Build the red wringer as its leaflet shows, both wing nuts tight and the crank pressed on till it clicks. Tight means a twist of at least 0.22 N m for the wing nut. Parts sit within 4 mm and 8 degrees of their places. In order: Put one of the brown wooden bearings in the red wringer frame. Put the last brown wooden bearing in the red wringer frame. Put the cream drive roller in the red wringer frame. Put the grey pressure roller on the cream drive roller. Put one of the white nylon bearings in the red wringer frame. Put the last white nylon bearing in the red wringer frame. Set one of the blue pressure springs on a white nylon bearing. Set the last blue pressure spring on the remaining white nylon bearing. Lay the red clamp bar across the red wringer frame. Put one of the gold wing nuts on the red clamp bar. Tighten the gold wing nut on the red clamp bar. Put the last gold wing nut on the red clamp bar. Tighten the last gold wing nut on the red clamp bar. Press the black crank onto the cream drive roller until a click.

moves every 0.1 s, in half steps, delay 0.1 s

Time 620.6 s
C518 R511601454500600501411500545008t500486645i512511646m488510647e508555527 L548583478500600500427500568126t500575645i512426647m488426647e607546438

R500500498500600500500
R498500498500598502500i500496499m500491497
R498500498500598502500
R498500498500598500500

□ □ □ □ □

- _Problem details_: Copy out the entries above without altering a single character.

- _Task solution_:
Build the red wringer as its leaflet shows, both wing nuts tight and the crank pressed on till it clicks. Tight means a twist of at least 0.22 N m for the wing nut. Parts sit within 4 mm and 8 degrees of their places. In order: Put one of the brown wooden bearings in the red wringer frame. Put the last brown wooden bearing in the red wringer frame. Put the cream drive roller in the red wringer frame. Put the grey pressure roller on the cream drive roller. Put one of the white nylon bearings in the red wringer frame. Put the last white nylon bearing in the red wringer frame. Set one of the blue pressure springs on a white nylon bearing. Set the last blue pressure spring on the remaining white nylon bearing. Lay the red clamp bar across the red wringer frame. Put one of the gold wing nuts on the red clamp bar. Tighten the gold wing nut on the red clamp bar. Put the last gold wing nut on the red clamp bar. Tighten the last gold wing nut on the red clamp bar. Press the black crank onto the cream drive roller until a click.

moves every 0.1 s, in half steps, delay 0.1 s

Time 620.6 s
C518 R511601454500600501411500545008t500486645i512511646m488510647e508555527 L548583478500600500427500568126t500575645i512426647m488426647e607546438

R500500498500600500500
R498500498500598502500i500496499m500491497
R498500498500598502500
R498500498500598500500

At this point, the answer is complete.